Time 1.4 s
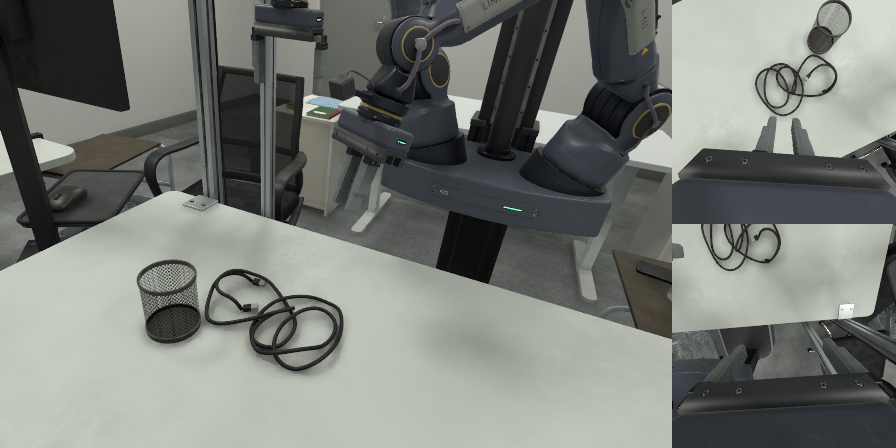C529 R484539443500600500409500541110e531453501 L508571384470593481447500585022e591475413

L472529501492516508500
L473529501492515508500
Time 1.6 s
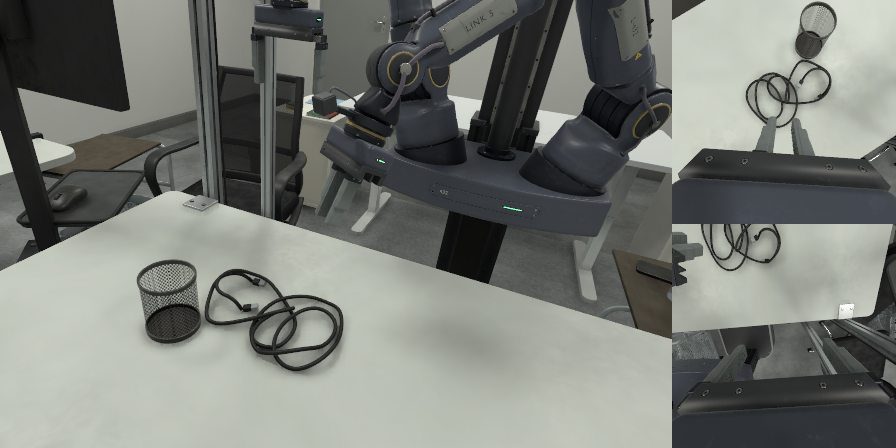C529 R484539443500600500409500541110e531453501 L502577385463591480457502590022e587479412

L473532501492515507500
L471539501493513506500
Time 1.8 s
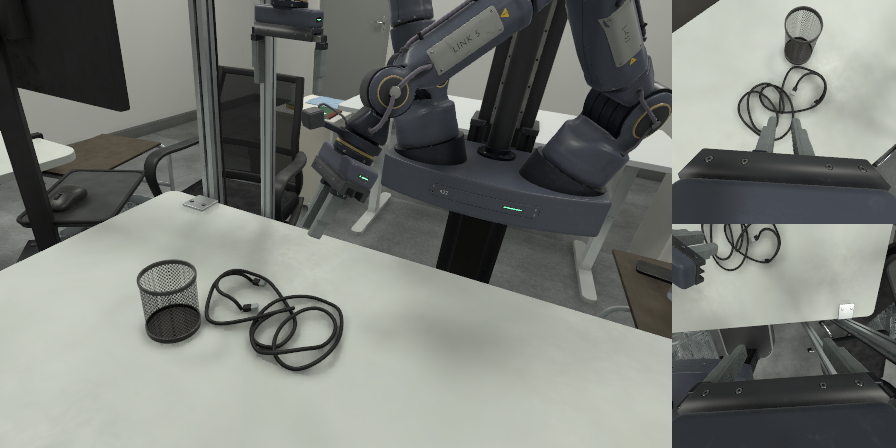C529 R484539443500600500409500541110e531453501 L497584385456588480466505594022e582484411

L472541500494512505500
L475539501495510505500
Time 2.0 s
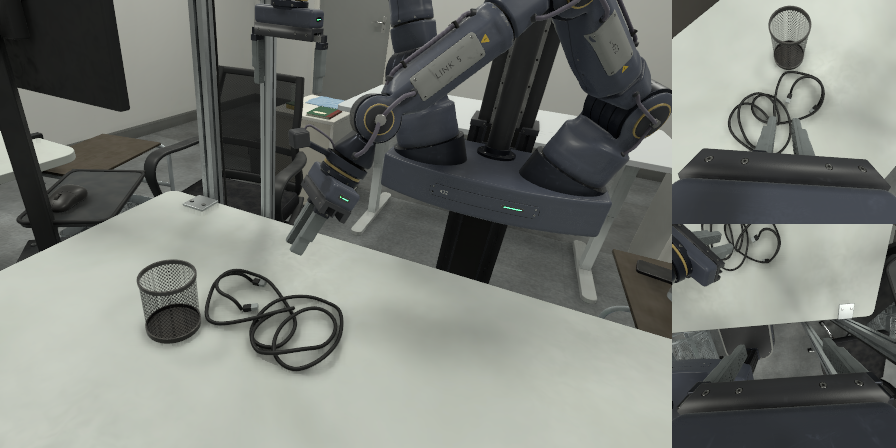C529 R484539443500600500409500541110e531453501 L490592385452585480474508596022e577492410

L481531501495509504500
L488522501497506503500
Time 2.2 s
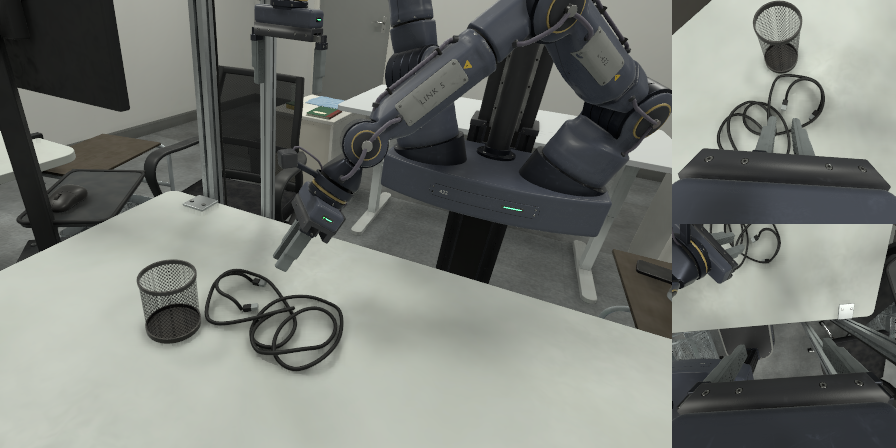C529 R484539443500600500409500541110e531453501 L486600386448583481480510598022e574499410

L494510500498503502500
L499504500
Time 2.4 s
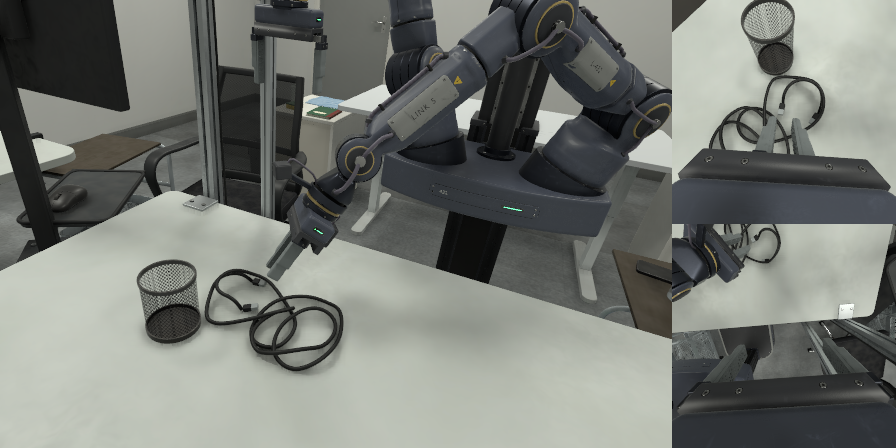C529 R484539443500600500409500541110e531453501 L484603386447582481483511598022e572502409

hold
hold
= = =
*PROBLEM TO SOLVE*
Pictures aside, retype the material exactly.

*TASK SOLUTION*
Time 1.4 s
C529 R484539443500600500409500541110e531453501 L508571384470593481447500585022e591475413

L472529501492516508500
L473529501492515508500
Time 1.6 s
C529 R484539443500600500409500541110e531453501 L502577385463591480457502590022e587479412

L473532501492515507500
L471539501493513506500
Time 1.8 s
C529 R484539443500600500409500541110e531453501 L497584385456588480466505594022e582484411

L472541500494512505500
L475539501495510505500
Time 2.0 s
C529 R484539443500600500409500541110e531453501 L490592385452585480474508596022e577492410

L481531501495509504500
L488522501497506503500
Time 2.2 s
C529 R484539443500600500409500541110e531453501 L486600386448583481480510598022e574499410

L494510500498503502500
L499504500
Time 2.4 s
C529 R484539443500600500409500541110e531453501 L484603386447582481483511598022e572502409

hold
hold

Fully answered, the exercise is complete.